Here is one way I have seen, using regular expressions to parse the HTML: http://w3guy.com/php-retrieve-web-page-titles-meta-tags/
How to fetch title from HTML/XML
So i would like to fetch title from url that user enter and show it as normal text. How would you do that?
It's not recommend to parse html with regex, even for simple things. See these posts:
http://blog.codinghorror.com/parsing-html-the-cthulhu-way/
http://stackoverflow.com/questions/1732348/regex-match-open-tags-except-xhtml-self-contained-tags
You could use phps built in DOMDocument
Example using DOMDocument to extract the title element from some html:
$title = '';
$dom = new DOMDocument();
if (@$dom->loadHTMLFile($url))
{
$elements = $dom->getElementsByTagName('title');
if ($elements->length > 0)
{
$title = $elements->item(0)->textContent;
}
}
Symfonys DomCrawler component would be another option - it's also included in Laravel:
use Symfony\Component\DomCrawler\Crawler;
$crawler = new Crawler($html);
$crawler->filterXPath('//title')->text();
Yeah, the regex stuff was the first that came to mind. The proper way would be to use the crawler mentioned above or go for Guzzle/Goutte solutions.
Here is one interesting approach I just found (you made me curious about this): http://zrashwani.com/simple-web-spider-php-goutte/
You can do some great stuff with DOMDocument but just pulling the page title, cmon...
The overhead isn't worth it. Read this: http://blog.futtta.be/2014/05/01/php-html-parsing-performance-shootout-regex-vs-dom/
Then do this: https://stackoverflow.com/questions/399332/fastest-way-to-retrieve-a-title-in-php
<?php
function page_title($url) {
$fp = file_get_contents($url);
if (!$fp)
return null;
$res = preg_match("/<title>(.*)<\/title>/siU", $fp, $title_matches);
if (!$res)
return null;
// Clean up title: remove EOL's and excessive whitespace.
$title = preg_replace('/\s+/', ' ', $title_matches[1]);
$title = trim($title);
return $title;
}
?>
Further, using DOMDocument, if the page isn't well formed you'll have problems and the same with different character encodings.
This is an ideal candidate for regular expressions over DOM.
@sitesense Are you sure this isn't a case of premature optimisation? What if later on you want to grab some other data from the page? With regards to the performance, if that is an issue you could always implement some form of caching.
For badly formed html there is: http://php.net/manual/en/book.tidy.php
@WookieMonster I could combat that with "YAGNI"... you aren't gonna need it :)
https://en.wikipedia.org/wiki/You_aren't_gonna_need_it
However, if it's the case that a user enters a url manually and wants to retrieve the title, then speed/resource use is no worry.

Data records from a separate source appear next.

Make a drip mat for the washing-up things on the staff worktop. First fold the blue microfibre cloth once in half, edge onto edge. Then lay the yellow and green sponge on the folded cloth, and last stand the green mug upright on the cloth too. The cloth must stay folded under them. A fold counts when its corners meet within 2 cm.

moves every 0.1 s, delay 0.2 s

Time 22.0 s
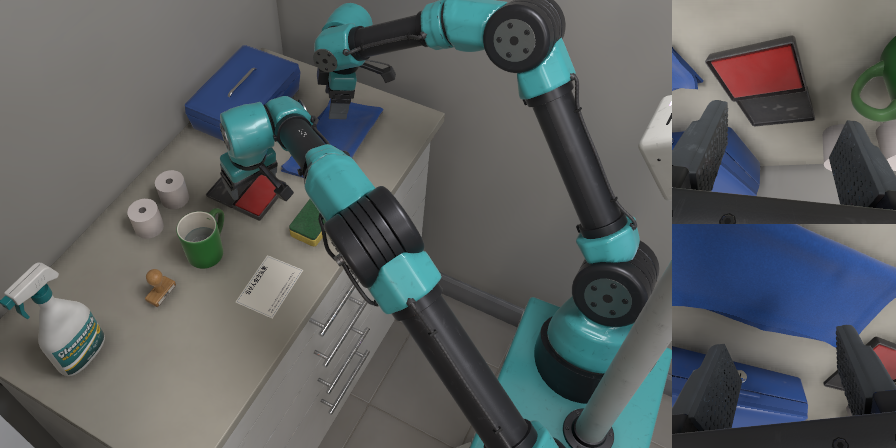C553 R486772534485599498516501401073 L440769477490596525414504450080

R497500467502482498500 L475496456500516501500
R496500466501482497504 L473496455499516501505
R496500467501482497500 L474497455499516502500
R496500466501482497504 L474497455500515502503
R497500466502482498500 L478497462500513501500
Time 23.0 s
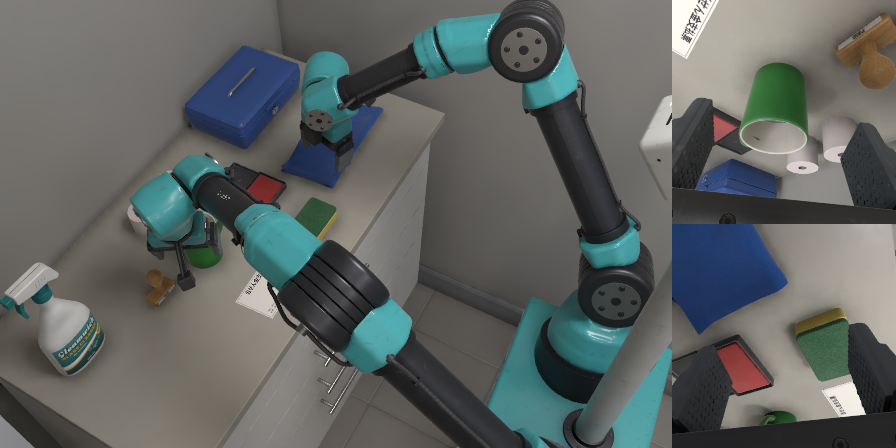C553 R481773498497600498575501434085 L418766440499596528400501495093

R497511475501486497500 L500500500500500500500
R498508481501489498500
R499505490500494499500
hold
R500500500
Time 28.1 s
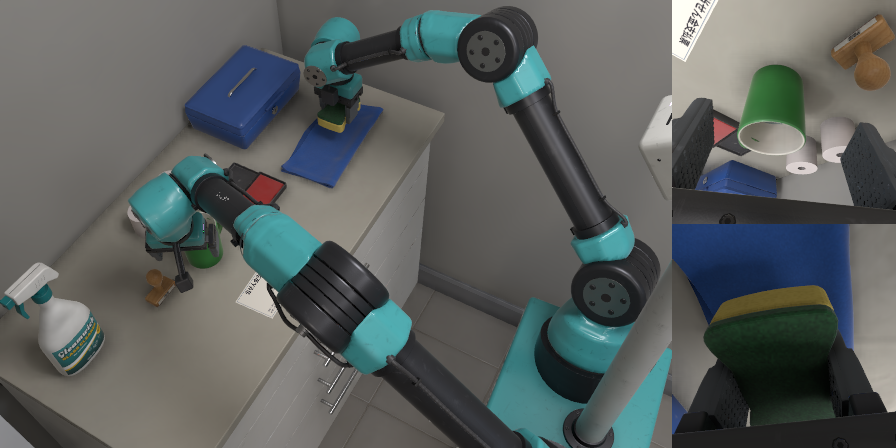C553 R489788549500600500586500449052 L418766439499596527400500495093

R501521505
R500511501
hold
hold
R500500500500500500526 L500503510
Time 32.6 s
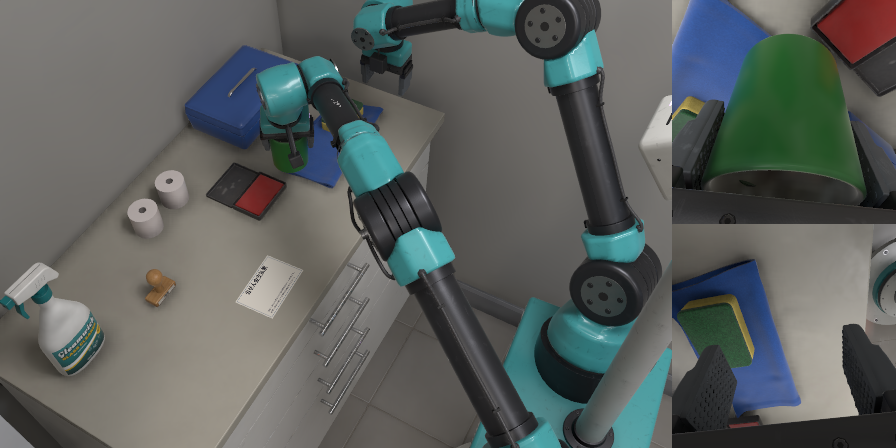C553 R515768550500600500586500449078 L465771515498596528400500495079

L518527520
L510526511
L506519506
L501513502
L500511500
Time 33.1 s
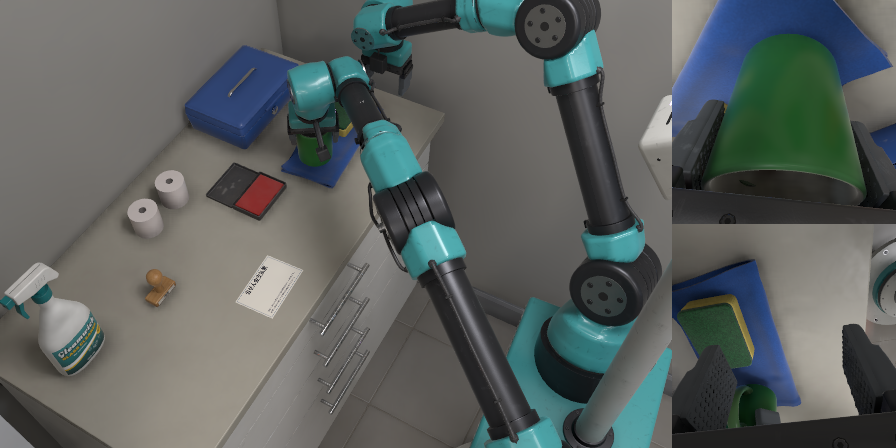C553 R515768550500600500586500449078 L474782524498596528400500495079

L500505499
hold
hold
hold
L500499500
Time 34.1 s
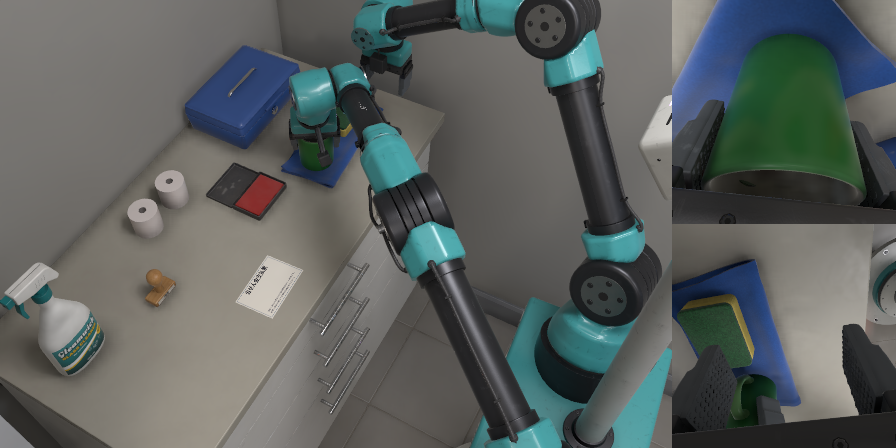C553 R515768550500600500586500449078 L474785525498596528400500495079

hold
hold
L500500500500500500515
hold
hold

"implement some form of caching"... I don't think you've thought this through. We are talking about random websites that we take the title from and then abandon. Caching is the worst thing you could do :)
Just use the right tool for the job.
The overhead of DOMDocument + Tidy, to grab a page title seems way overboard to me.
If we programmed to "what if", we'd never complete a project :)
My philosophy... don't overthink!
It's definitely a large performance gain that shouldn't be ignored. I wrote a scraper in Python a few years ago that used regex over a dom parser to squeeze out extra performance... :)
Thnx guys, i try DOMDocuments and it serves me well, but from some pages i can't parse Title, also, what if i want to fetch excerpt from blog post? Where can i find element which i want to fetch? I tried to find other elements, but i'm not good at it at this point.
You might find the Symfony DOM crawler easier to use (see my first post), this uses XPaths to identify the element. You can find the XPath of an element in chrome by bringing up the inspector, right clicking the node you want and selecting "copy XPath".